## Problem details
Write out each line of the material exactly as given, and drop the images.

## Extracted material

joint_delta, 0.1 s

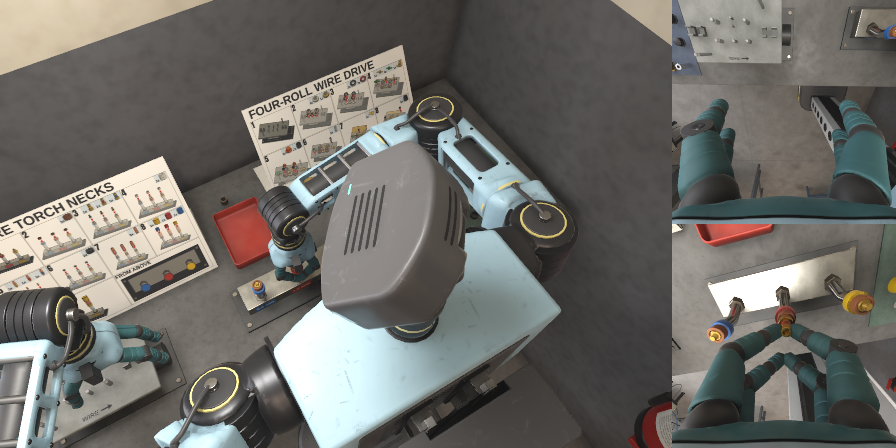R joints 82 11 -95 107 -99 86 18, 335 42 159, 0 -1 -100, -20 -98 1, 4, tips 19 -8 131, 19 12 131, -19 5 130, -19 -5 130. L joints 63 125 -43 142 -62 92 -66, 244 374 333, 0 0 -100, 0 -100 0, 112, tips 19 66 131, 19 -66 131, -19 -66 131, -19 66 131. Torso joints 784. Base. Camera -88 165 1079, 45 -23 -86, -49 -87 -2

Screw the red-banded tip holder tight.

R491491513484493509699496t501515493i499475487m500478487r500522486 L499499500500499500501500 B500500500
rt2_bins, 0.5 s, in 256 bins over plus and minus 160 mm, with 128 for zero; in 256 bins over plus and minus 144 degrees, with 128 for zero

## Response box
joint_delta, 0.1 s

R joints 82 11 -95 107 -99 86 18, 335 42 159, 0 -1 -100, -20 -98 1, 4, tips 19 -8 131, 19 12 131, -19 5 130, -19 -5 130. L joints 63 125 -43 142 -62 92 -66, 244 374 333, 0 0 -100, 0 -100 0, 112, tips 19 66 131, 19 -66 131, -19 -66 131, -19 66 131. Torso joints 784. Base. Camera -88 165 1079, 45 -23 -86, -49 -87 -2

Screw the red-banded tip holder tight.

R491491513484493509699496t501515493i499475487m500478487r500522486 L499499500500499500501500 B500500500
rt2_bins, 0.5 s, in 256 bins over plus and minus 160 mm, with 128 for zero; in 256 bins over plus and minus 144 degrees, with 128 for zero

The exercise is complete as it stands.